I am new to webscraping, and using beautifulsoup and selenium. I am trying to scrape data from the following webpage:
https://epl.bibliocommons.com/item/show/2300646980
I am trying to scrape the section: "Staff Lists that Include that Title". In particular, I wanted to grab the number of <li> tags, as I only need the number of items/links on that staff list.
I have tried the following on the HTML code provided by "Inspect"-ing the page. The following is the block of HTML code I am trying to scrape from:
<div class="ugc_bandage">
<div class="lists_heading clearfix">
<h3 data-test-id="ugc-lists-heading">
Listed
</h3>
<div class="ugc_add_link">
<div class="dropdown saveToButton clearfix" id="save_to_2300646980_id_7a3ateh0panp1uv0he1v7aqmj9" data-test-id="add-to-list-dropdown-container">
<a href="#" aria-expanded="false" aria-haspopup="true" class=" dropdown-toggle dropdown-toggle hide_trigger_icon" data-test-id="add-to-list-save-button" data-toggle="dropdown" id="save_button_2300646980_id_7a3ateh0panp1uv0he1v7aqmj9" rel="nofollow">
<i aria-hidden="true" class=" icon-plus"></i>
<span aria-hidden="true">Add</span><span class="sr-only" data-js="sr-only-dropdown-toggle" data-text-collapsed="Add, collapsed" data-text-expanded="Add, expanded">Add, collapsed</span><span aria-hidden="true" class="icon-arrow"></span></a>
<ul class="dropdown-menu">
<li>
<a href="/user_lists/new?bib=2300646980&origin=https%3A%2F%2Fepl.bibliocommons.com%2Fitem%2Fload_ugc_content%2F2300646980" class="newList">Create a New List</a>
</li>
<li>
<a href="/lists/add_bib/mine?bib=2300646980_fangirl" data-js="cp-overlay" id="more_lists_id_7a3ateh0panp1uv0he1v7aqmj9">Existing Lists »</a>
</li>
</ul>
</div>
</div>
</div>
<h4 data-test-id="staff-lists-that-include-this-title">Staff Lists that include this Title</h4>
<div data-analytics="{ "SubFeature": "Lists that include this title" }" class="expand clearfix" id="all_lists_expand" testid="text_listsincluding">
<ul class="further_list">
<li> [LIST ENTRIES START HERE, BUT THERE'S SO MANY, IT WOULD MAKE THIS POST TO LONG.] </li>
- I have scraped the above code using the xpath, copied from inspecting the staff list section (
id="all_lists_expand"):
element = driver.find_elements_by_xpath('//*[@id="rightBar"]/div[3]/div')

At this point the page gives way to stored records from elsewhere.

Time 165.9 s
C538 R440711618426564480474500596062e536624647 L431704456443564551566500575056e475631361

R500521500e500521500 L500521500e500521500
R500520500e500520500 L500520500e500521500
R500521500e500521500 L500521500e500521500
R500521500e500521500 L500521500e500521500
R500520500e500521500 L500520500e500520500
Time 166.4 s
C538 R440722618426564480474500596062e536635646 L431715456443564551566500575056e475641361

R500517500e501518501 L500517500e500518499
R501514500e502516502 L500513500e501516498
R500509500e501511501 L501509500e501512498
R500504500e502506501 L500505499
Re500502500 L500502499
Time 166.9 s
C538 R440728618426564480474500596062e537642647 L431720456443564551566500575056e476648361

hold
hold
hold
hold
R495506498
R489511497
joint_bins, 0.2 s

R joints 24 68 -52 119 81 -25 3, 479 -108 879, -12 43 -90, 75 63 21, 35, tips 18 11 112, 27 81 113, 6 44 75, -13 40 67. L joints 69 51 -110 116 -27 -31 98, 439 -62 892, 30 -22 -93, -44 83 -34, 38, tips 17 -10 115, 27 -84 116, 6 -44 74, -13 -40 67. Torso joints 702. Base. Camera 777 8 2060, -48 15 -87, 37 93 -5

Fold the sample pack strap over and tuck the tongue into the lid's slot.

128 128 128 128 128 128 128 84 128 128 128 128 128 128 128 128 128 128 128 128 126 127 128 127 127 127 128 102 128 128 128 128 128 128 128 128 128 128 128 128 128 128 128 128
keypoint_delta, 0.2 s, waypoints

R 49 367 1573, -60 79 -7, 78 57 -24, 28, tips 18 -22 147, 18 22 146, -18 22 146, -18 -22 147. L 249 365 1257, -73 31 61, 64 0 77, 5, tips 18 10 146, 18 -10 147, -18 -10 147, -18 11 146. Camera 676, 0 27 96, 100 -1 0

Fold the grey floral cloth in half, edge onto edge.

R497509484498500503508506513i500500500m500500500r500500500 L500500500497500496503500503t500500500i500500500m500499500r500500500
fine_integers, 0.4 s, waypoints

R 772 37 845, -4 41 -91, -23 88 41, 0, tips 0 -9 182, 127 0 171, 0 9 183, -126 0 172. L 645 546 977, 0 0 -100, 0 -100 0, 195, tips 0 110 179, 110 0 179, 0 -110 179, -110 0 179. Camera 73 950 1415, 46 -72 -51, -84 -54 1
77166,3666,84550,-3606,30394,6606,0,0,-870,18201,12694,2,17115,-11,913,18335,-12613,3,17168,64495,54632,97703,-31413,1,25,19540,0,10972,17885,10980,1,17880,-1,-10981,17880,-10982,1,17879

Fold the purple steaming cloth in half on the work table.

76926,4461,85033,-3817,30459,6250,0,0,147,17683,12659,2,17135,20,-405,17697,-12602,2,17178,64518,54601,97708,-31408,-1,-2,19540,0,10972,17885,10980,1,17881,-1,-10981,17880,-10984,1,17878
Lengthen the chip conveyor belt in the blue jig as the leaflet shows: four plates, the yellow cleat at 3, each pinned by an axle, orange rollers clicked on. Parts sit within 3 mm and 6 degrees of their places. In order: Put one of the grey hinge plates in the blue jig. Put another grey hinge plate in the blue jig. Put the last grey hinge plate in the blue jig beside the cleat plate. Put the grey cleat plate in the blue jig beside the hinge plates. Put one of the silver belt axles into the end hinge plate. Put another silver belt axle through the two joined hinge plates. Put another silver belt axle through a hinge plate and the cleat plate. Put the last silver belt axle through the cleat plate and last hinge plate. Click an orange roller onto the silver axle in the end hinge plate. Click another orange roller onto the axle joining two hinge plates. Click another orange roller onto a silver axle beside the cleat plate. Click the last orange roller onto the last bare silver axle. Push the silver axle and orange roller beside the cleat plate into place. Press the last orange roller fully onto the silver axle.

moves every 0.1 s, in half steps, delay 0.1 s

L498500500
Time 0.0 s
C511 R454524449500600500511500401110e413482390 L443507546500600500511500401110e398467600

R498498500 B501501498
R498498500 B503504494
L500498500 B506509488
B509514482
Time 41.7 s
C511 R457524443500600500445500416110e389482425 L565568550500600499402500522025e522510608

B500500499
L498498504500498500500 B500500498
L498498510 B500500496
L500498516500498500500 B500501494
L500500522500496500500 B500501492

- I tried scraping the section by scraping using the class name:
element = driver.find_element_by_class_name('expand clearfix')
- I also tried scraping using the css selector:
element = driver.find_element_by_css_selector('#all_lists_expand')
I have also done other variants of the code above, looking for classes of the element's parents, xpaths, etc.
All of the above attempts return NONE. I am not sure what I am doing wrong, am I supposed to trigger an event or something using selenium? I am not even clicking on any of the links listed in the list, or even keeping a list of the links, I just need to count how many links there are to begin with.